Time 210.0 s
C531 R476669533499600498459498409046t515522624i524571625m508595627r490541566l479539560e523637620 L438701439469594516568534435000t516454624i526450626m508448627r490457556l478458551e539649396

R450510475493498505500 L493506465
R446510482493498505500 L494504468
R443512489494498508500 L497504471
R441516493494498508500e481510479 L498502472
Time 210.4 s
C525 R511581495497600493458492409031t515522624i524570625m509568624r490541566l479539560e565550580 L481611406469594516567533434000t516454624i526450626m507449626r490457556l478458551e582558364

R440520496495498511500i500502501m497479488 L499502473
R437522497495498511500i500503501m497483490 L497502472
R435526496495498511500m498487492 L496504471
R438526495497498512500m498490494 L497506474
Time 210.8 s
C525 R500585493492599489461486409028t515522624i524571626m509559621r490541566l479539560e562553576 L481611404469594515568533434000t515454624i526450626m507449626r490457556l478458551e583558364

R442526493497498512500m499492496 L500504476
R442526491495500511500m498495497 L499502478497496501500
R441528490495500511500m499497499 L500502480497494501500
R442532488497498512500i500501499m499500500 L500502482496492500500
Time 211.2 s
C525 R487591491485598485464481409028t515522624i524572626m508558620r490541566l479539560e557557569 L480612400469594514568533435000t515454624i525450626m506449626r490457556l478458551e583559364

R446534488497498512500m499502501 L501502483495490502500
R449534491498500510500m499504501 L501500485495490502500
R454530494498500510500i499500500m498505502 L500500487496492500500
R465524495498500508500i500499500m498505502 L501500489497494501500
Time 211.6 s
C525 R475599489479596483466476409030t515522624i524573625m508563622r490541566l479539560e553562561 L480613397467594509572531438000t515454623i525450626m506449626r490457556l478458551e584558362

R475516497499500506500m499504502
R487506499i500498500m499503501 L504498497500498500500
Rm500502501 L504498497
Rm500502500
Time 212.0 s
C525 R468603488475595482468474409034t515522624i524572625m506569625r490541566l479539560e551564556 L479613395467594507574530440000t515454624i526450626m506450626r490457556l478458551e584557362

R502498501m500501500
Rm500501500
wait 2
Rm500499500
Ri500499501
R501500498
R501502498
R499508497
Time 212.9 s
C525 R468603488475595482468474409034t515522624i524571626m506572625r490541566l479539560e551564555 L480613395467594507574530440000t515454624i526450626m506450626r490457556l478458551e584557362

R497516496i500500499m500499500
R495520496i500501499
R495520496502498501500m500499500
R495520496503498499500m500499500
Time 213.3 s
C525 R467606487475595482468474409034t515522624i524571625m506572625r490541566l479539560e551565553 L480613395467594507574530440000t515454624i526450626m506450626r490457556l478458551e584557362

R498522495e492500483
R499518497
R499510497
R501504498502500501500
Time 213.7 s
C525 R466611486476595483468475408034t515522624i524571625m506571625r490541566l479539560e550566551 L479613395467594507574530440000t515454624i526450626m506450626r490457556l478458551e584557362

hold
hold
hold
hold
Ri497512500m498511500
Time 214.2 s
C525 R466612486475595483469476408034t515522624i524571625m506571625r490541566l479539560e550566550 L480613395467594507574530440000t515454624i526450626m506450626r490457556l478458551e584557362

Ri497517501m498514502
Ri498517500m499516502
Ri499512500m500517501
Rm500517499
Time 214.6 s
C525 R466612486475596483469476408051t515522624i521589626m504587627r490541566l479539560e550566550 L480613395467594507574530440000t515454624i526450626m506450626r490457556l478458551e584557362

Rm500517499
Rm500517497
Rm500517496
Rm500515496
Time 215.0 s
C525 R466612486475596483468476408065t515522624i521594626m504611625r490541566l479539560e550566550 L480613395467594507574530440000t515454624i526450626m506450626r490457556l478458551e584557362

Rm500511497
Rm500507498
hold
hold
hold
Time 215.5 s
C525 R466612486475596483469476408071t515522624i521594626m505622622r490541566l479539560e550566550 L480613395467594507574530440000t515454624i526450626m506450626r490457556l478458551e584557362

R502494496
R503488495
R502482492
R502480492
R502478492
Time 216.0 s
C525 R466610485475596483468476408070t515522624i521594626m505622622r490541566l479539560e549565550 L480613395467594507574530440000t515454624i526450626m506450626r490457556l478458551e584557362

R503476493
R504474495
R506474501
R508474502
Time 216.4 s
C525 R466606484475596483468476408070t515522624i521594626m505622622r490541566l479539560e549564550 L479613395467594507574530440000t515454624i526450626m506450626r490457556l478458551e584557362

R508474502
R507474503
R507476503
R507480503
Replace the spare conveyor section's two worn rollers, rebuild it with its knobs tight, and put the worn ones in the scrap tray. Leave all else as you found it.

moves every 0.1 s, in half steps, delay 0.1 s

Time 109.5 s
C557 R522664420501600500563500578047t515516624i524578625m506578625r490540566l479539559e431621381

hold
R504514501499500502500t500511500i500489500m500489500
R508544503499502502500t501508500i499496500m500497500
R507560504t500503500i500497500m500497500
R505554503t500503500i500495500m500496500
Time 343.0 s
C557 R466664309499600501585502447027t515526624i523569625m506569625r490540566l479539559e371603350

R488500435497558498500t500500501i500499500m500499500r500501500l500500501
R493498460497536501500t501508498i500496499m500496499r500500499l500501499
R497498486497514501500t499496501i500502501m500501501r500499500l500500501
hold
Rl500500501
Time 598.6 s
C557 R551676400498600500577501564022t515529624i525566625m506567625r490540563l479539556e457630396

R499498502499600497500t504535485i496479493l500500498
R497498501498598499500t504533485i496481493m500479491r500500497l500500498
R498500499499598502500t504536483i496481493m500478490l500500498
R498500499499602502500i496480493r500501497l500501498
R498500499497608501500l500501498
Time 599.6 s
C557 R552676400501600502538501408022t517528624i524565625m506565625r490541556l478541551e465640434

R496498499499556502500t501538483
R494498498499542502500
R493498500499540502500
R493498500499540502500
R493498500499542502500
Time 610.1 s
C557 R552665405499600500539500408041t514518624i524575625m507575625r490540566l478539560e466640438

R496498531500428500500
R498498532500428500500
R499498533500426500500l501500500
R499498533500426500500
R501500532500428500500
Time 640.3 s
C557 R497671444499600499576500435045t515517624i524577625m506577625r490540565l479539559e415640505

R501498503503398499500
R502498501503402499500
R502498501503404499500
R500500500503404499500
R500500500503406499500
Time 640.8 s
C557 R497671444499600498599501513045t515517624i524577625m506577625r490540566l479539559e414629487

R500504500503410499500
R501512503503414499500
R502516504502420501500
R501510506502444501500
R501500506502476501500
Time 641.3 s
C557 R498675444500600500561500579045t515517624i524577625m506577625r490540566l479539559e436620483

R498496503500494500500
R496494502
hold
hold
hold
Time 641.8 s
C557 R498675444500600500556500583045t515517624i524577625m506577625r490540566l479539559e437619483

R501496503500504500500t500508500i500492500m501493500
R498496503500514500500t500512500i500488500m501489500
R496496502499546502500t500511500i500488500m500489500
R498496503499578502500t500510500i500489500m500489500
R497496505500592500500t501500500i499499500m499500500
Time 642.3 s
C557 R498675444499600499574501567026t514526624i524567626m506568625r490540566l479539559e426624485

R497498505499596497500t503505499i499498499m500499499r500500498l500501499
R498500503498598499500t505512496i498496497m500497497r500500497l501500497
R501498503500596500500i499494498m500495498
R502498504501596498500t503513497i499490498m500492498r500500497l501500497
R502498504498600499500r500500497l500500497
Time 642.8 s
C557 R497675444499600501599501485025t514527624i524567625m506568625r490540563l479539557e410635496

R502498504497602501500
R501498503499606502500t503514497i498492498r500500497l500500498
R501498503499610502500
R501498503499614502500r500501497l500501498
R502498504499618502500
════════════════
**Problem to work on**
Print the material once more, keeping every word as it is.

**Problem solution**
Time 210.0 s
C531 R476669533499600498459498409046t515522624i524571625m508595627r490541566l479539560e523637620 L438701439469594516568534435000t516454624i526450626m508448627r490457556l478458551e539649396

R450510475493498505500 L493506465
R446510482493498505500 L494504468
R443512489494498508500 L497504471
R441516493494498508500e481510479 L498502472
Time 210.4 s
C525 R511581495497600493458492409031t515522624i524570625m509568624r490541566l479539560e565550580 L481611406469594516567533434000t516454624i526450626m507449626r490457556l478458551e582558364

R440520496495498511500i500502501m497479488 L499502473
R437522497495498511500i500503501m497483490 L497502472
R435526496495498511500m498487492 L496504471
R438526495497498512500m498490494 L497506474
Time 210.8 s
C525 R500585493492599489461486409028t515522624i524571626m509559621r490541566l479539560e562553576 L481611404469594515568533434000t515454624i526450626m507449626r490457556l478458551e583558364

R442526493497498512500m499492496 L500504476
R442526491495500511500m498495497 L499502478497496501500
R441528490495500511500m499497499 L500502480497494501500
R442532488497498512500i500501499m499500500 L500502482496492500500
Time 211.2 s
C525 R487591491485598485464481409028t515522624i524572626m508558620r490541566l479539560e557557569 L480612400469594514568533435000t515454624i525450626m506449626r490457556l478458551e583559364

R446534488497498512500m499502501 L501502483495490502500
R449534491498500510500m499504501 L501500485495490502500
R454530494498500510500i499500500m498505502 L500500487496492500500
R465524495498500508500i500499500m498505502 L501500489497494501500
Time 211.6 s
C525 R475599489479596483466476409030t515522624i524573625m508563622r490541566l479539560e553562561 L480613397467594509572531438000t515454623i525450626m506449626r490457556l478458551e584558362

R475516497499500506500m499504502
R487506499i500498500m499503501 L504498497500498500500
Rm500502501 L504498497
Rm500502500
Time 212.0 s
C525 R468603488475595482468474409034t515522624i524572625m506569625r490541566l479539560e551564556 L479613395467594507574530440000t515454624i526450626m506450626r490457556l478458551e584557362

R502498501m500501500
Rm500501500
wait 2
Rm500499500
Ri500499501
R501500498
R501502498
R499508497
Time 212.9 s
C525 R468603488475595482468474409034t515522624i524571626m506572625r490541566l479539560e551564555 L480613395467594507574530440000t515454624i526450626m506450626r490457556l478458551e584557362

R497516496i500500499m500499500
R495520496i500501499
R495520496502498501500m500499500
R495520496503498499500m500499500
Time 213.3 s
C525 R467606487475595482468474409034t515522624i524571625m506572625r490541566l479539560e551565553 L480613395467594507574530440000t515454624i526450626m506450626r490457556l478458551e584557362

R498522495e492500483
R499518497
R499510497
R501504498502500501500
Time 213.7 s
C525 R466611486476595483468475408034t515522624i524571625m506571625r490541566l479539560e550566551 L479613395467594507574530440000t515454624i526450626m506450626r490457556l478458551e584557362

hold
hold
hold
hold
Ri497512500m498511500
Time 214.2 s
C525 R466612486475595483469476408034t515522624i524571625m506571625r490541566l479539560e550566550 L480613395467594507574530440000t515454624i526450626m506450626r490457556l478458551e584557362

Ri497517501m498514502
Ri498517500m499516502
Ri499512500m500517501
Rm500517499
Time 214.6 s
C525 R466612486475596483469476408051t515522624i521589626m504587627r490541566l479539560e550566550 L480613395467594507574530440000t515454624i526450626m506450626r490457556l478458551e584557362

Rm500517499
Rm500517497
Rm500517496
Rm500515496
Time 215.0 s
C525 R466612486475596483468476408065t515522624i521594626m504611625r490541566l479539560e550566550 L480613395467594507574530440000t515454624i526450626m506450626r490457556l478458551e584557362

Rm500511497
Rm500507498
hold
hold
hold
Time 215.5 s
C525 R466612486475596483469476408071t515522624i521594626m505622622r490541566l479539560e550566550 L480613395467594507574530440000t515454624i526450626m506450626r490457556l478458551e584557362

R502494496
R503488495
R502482492
R502480492
R502478492
Time 216.0 s
C525 R466610485475596483468476408070t515522624i521594626m505622622r490541566l479539560e549565550 L480613395467594507574530440000t515454624i526450626m506450626r490457556l478458551e584557362

R503476493
R504474495
R506474501
R508474502
Time 216.4 s
C525 R466606484475596483468476408070t515522624i521594626m505622622r490541566l479539560e549564550 L479613395467594507574530440000t515454624i526450626m506450626r490457556l478458551e584557362

R508474502
R507474503
R507476503
R507480503
Replace the spare conveyor section's two worn rollers, rebuild it with its knobs tight, and put the worn ones in the scrap tray. Leave all else as you found it.

moves every 0.1 s, in half steps, delay 0.1 s

Time 109.5 s
C557 R522664420501600500563500578047t515516624i524578625m506578625r490540566l479539559e431621381

hold
R504514501499500502500t500511500i500489500m500489500
R508544503499502502500t501508500i499496500m500497500
R507560504t500503500i500497500m500497500
R505554503t500503500i500495500m500496500
Time 343.0 s
C557 R466664309499600501585502447027t515526624i523569625m506569625r490540566l479539559e371603350

R488500435497558498500t500500501i500499500m500499500r500501500l500500501
R493498460497536501500t501508498i500496499m500496499r500500499l500501499
R497498486497514501500t499496501i500502501m500501501r500499500l500500501
hold
Rl500500501
Time 598.6 s
C557 R551676400498600500577501564022t515529624i525566625m506567625r490540563l479539556e457630396

R499498502499600497500t504535485i496479493l500500498
R497498501498598499500t504533485i496481493m500479491r500500497l500500498
R498500499499598502500t504536483i496481493m500478490l500500498
R498500499499602502500i496480493r500501497l500501498
R498500499497608501500l500501498
Time 599.6 s
C557 R552676400501600502538501408022t517528624i524565625m506565625r490541556l478541551e465640434

R496498499499556502500t501538483
R494498498499542502500
R493498500499540502500
R493498500499540502500
R493498500499542502500
Time 610.1 s
C557 R552665405499600500539500408041t514518624i524575625m507575625r490540566l478539560e466640438

R496498531500428500500
R498498532500428500500
R499498533500426500500l501500500
R499498533500426500500
R501500532500428500500
Time 640.3 s
C557 R497671444499600499576500435045t515517624i524577625m506577625r490540565l479539559e415640505

R501498503503398499500
R502498501503402499500
R502498501503404499500
R500500500503404499500
R500500500503406499500
Time 640.8 s
C557 R497671444499600498599501513045t515517624i524577625m506577625r490540566l479539559e414629487

R500504500503410499500
R501512503503414499500
R502516504502420501500
R501510506502444501500
R501500506502476501500
Time 641.3 s
C557 R498675444500600500561500579045t515517624i524577625m506577625r490540566l479539559e436620483

R498496503500494500500
R496494502
hold
hold
hold
Time 641.8 s
C557 R498675444500600500556500583045t515517624i524577625m506577625r490540566l479539559e437619483

R501496503500504500500t500508500i500492500m501493500
R498496503500514500500t500512500i500488500m501489500
R496496502499546502500t500511500i500488500m500489500
R498496503499578502500t500510500i500489500m500489500
R497496505500592500500t501500500i499499500m499500500
Time 642.3 s
C557 R498675444499600499574501567026t514526624i524567626m506568625r490540566l479539559e426624485

R497498505499596497500t503505499i499498499m500499499r500500498l500501499
R498500503498598499500t505512496i498496497m500497497r500500497l501500497
R501498503500596500500i499494498m500495498
R502498504501596498500t503513497i499490498m500492498r500500497l501500497
R502498504498600499500r500500497l500500497
Time 642.8 s
C557 R497675444499600501599501485025t514527624i524567625m506568625r490540563l479539557e410635496

R502498504497602501500
R501498503499606502500t503514497i498492498r500500497l500500498
R501498503499610502500
R501498503499614502500r500501497l500501498
R502498504499618502500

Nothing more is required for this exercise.